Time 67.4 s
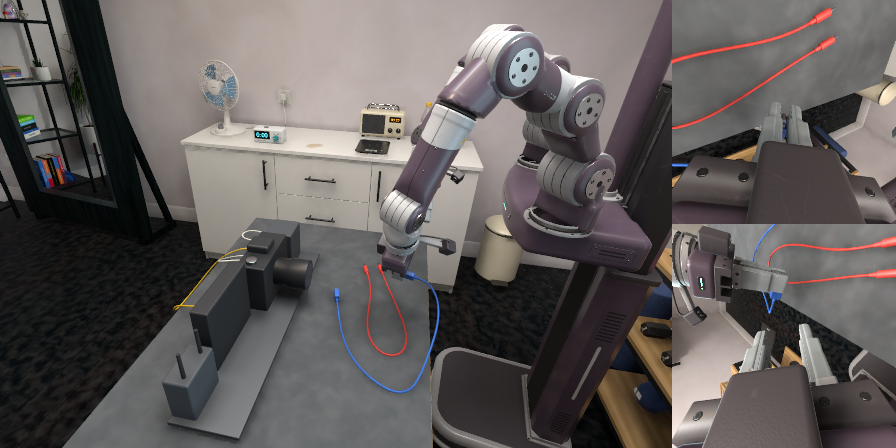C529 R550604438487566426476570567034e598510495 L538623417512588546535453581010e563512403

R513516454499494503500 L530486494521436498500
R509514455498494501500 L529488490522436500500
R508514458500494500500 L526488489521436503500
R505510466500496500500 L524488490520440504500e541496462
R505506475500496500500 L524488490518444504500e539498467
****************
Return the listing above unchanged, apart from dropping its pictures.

Time 67.4 s
C529 R550604438487566426476570567034e598510495 L538623417512588546535453581010e563512403

R513516454499494503500 L530486494521436498500
R509514455498494501500 L529488490522436500500
R508514458500494500500 L526488489521436503500
R505510466500496500500 L524488490520440504500e541496462
R505506475500496500500 L524488490518444504500e539498467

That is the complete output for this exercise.